New York HERO Act Obligations Triggered By COVID-19 Designation

By Lisa M. Griffith and Sanjay V. Nair © Littler Mendelson September 14, 2021

On Sept. 6, the New York State commissioner of health designated COVID-19 as a highly contagious communicable disease, thereby triggering certain requirements under the New York Health and Essential Rights (HERO) Act. 

Previously, employers were required to adopt an airborne infectious disease exposure prevention plan by using the state's model plan or drafting a plan that met the state's minimum requirements, but employers were not obligated to implement the plan. 
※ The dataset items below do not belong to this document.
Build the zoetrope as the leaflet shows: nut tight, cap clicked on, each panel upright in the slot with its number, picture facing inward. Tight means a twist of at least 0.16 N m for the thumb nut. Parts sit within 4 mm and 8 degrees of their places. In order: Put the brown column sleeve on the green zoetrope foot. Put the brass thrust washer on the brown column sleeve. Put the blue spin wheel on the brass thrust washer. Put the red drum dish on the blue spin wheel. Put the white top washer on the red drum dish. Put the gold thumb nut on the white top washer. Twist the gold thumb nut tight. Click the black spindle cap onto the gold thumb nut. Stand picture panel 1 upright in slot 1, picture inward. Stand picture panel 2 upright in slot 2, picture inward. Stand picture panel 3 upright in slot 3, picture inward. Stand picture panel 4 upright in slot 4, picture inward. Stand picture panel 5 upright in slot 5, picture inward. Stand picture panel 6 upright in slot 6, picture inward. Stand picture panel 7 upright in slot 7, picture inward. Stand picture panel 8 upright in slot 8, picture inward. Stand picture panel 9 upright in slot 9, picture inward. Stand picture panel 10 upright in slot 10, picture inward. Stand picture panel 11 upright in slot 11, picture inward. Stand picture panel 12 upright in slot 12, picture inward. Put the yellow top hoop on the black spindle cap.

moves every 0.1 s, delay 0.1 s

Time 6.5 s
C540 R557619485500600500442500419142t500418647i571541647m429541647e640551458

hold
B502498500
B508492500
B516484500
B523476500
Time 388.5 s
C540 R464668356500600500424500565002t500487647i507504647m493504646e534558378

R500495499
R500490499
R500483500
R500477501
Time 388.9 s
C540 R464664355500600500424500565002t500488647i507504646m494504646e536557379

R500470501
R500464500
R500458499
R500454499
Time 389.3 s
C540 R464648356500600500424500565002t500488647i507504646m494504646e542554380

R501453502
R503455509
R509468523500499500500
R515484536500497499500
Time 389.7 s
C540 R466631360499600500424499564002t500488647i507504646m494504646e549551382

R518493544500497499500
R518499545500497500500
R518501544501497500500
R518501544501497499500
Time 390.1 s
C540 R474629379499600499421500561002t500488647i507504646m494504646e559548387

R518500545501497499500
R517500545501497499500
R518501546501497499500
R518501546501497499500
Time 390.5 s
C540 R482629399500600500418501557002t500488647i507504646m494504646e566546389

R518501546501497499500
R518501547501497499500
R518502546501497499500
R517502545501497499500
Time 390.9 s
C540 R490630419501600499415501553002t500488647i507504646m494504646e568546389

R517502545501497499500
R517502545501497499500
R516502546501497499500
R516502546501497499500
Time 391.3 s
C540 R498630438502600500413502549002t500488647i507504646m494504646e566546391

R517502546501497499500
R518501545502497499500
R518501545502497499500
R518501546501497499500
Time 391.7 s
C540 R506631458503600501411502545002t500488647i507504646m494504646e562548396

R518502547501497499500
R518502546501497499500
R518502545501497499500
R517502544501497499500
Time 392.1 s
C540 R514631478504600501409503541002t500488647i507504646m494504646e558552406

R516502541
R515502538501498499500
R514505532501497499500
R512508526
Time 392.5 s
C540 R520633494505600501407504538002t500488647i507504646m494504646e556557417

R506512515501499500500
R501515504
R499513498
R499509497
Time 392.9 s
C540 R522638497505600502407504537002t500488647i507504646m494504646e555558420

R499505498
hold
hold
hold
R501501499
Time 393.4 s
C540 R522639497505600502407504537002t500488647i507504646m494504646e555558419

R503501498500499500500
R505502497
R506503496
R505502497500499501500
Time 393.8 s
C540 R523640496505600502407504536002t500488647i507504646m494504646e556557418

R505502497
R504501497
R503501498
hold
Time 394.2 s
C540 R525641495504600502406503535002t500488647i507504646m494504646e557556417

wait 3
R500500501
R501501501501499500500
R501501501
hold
With the commissioner of health's formal designation of COVID-19 as a "highly contagious communicable disease" (a designation heralded by New York Governor Kathy Hochul), employers must now implement their New York HERO Act airborne infectious disease exposure prevention plan. This plan includes certain safety measures for the workplace, such as scheduled housekeeping and disinfection schedules, providing PPE to employees, and requiring health screenings for all employees. 

What to Do

Once activated with the designation of a highly contagious communicable disease, the NY HERO Act requires employers to:

  • Immediately review and update their plan to ensure it incorporates current information, guidance, and mandatory requirements issued by federal, state or local governments related to COVID-19.
  • Finalize and promptly activate their HERO Act plan.
  • Provide a verbal review of the plan and provide training to employees.
  • Provide each employee with a copy of the plan.
  • Post a copy of the plan in a "visible and prominent location" available to employees on all shifts.

Continuing Obligations

The designation of COVID-19 as a highly contagious communicable disease is set to expire on Sept. 30 unless continued by the commissioner of health. Employers must ensure their plan is being effectively followed by:

  • Designating one or more supervisory employees to enforce compliance with the plan.
  • Monitoring and maintaining exposure controls.
  • Regularly checking for updated information and guidance provided by the New York State Department of Health and the U.S. Centers for Disease Control and updating the plan to reflect recommended changes in control measures.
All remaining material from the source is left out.